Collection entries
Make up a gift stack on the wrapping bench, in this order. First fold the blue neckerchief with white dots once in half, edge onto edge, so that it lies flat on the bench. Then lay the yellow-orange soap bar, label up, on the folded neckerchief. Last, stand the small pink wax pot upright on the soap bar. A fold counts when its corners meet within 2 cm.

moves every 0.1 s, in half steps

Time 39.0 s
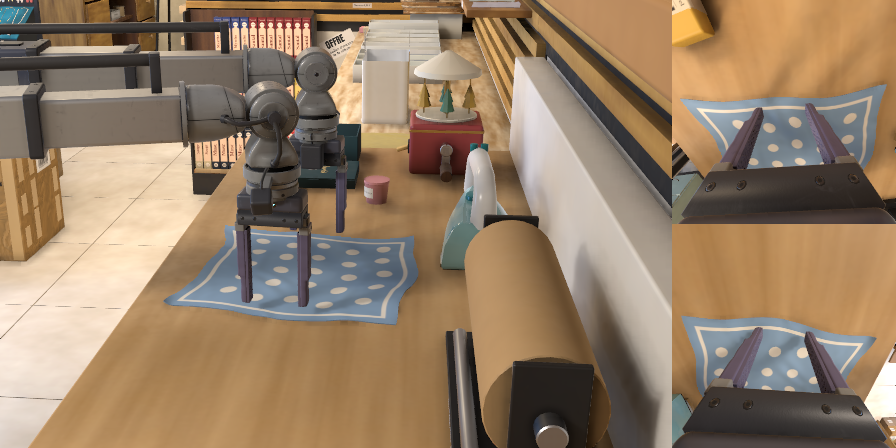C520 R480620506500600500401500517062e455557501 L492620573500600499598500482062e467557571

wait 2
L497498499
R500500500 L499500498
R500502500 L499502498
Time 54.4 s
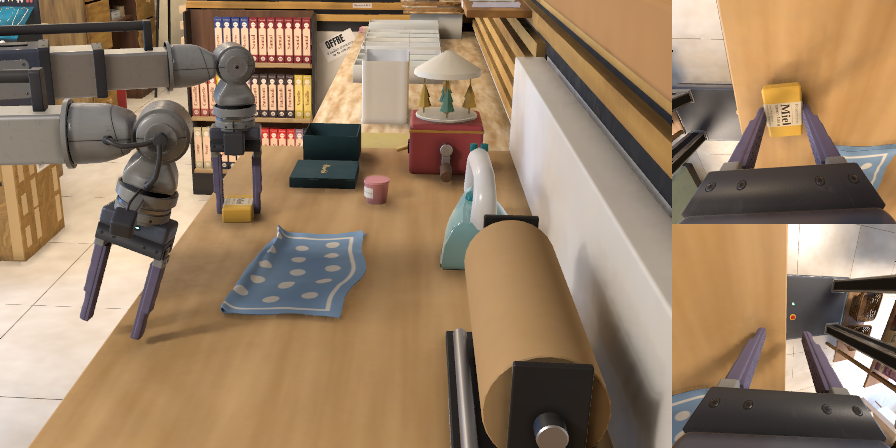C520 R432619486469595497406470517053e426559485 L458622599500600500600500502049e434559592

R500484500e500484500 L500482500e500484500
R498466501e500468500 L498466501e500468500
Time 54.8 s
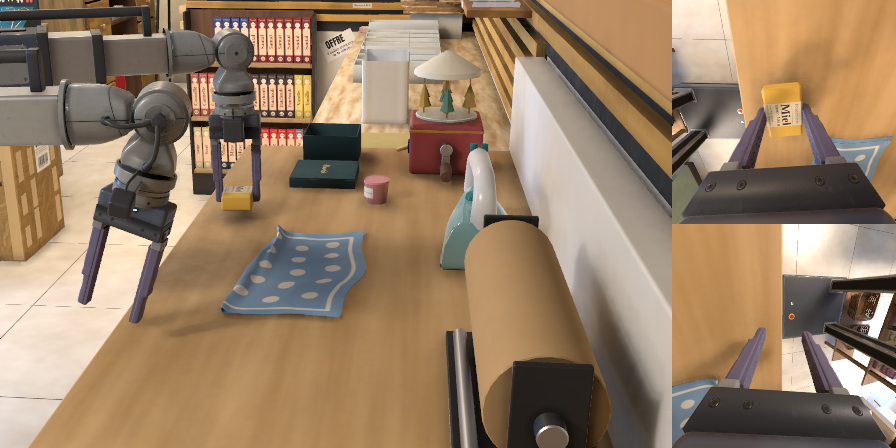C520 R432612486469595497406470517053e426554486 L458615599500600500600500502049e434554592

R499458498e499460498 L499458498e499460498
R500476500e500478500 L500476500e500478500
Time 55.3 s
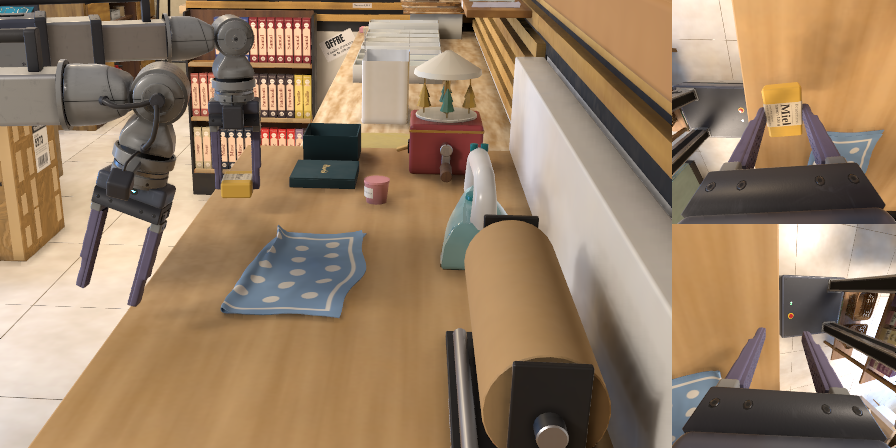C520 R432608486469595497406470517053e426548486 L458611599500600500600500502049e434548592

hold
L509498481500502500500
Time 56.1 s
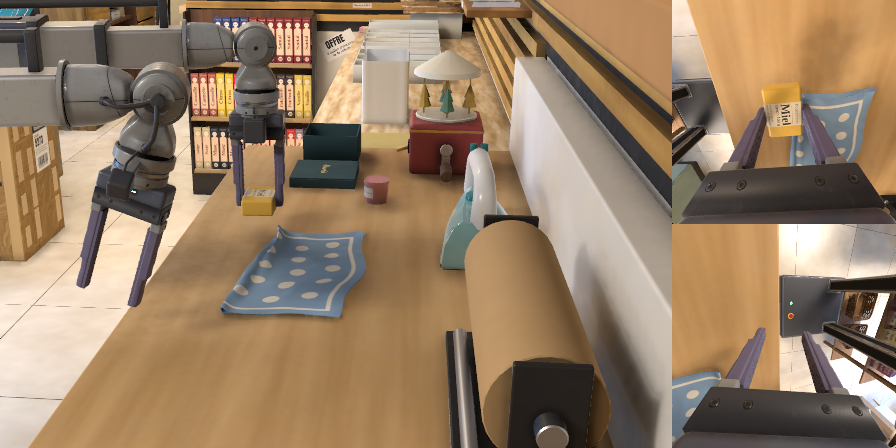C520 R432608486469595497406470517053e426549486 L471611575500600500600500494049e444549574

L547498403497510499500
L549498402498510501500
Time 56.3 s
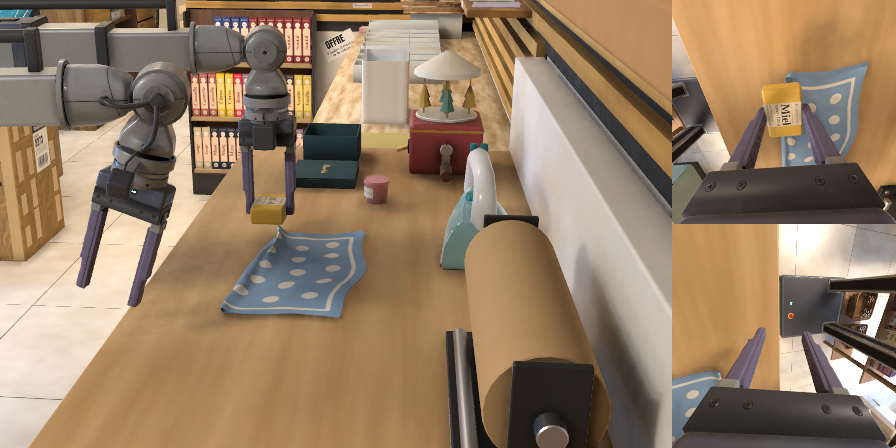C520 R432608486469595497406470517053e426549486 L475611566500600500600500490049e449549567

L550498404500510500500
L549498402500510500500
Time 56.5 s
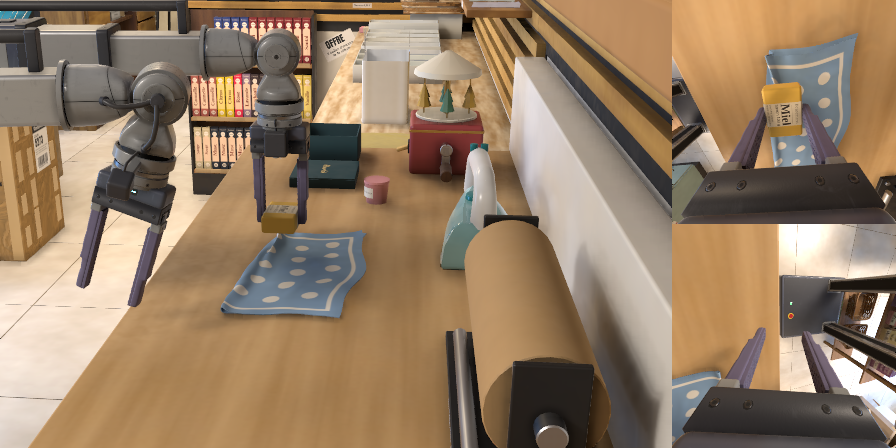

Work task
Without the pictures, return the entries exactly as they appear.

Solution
Make up a gift stack on the wrapping bench, in this order. First fold the blue neckerchief with white dots once in half, edge onto edge, so that it lies flat on the bench. Then lay the yellow-orange soap bar, label up, on the folded neckerchief. Last, stand the small pink wax pot upright on the soap bar. A fold counts when its corners meet within 2 cm.

moves every 0.1 s, in half steps

Time 39.0 s
C520 R480620506500600500401500517062e455557501 L492620573500600499598500482062e467557571

wait 2
L497498499
R500500500 L499500498
R500502500 L499502498
Time 54.4 s
C520 R432619486469595497406470517053e426559485 L458622599500600500600500502049e434559592

R500484500e500484500 L500482500e500484500
R498466501e500468500 L498466501e500468500
Time 54.8 s
C520 R432612486469595497406470517053e426554486 L458615599500600500600500502049e434554592

R499458498e499460498 L499458498e499460498
R500476500e500478500 L500476500e500478500
Time 55.3 s
C520 R432608486469595497406470517053e426548486 L458611599500600500600500502049e434548592

hold
L509498481500502500500
Time 56.1 s
C520 R432608486469595497406470517053e426549486 L471611575500600500600500494049e444549574

L547498403497510499500
L549498402498510501500
Time 56.3 s
C520 R432608486469595497406470517053e426549486 L475611566500600500600500490049e449549567

L550498404500510500500
L549498402500510500500
Time 56.5 s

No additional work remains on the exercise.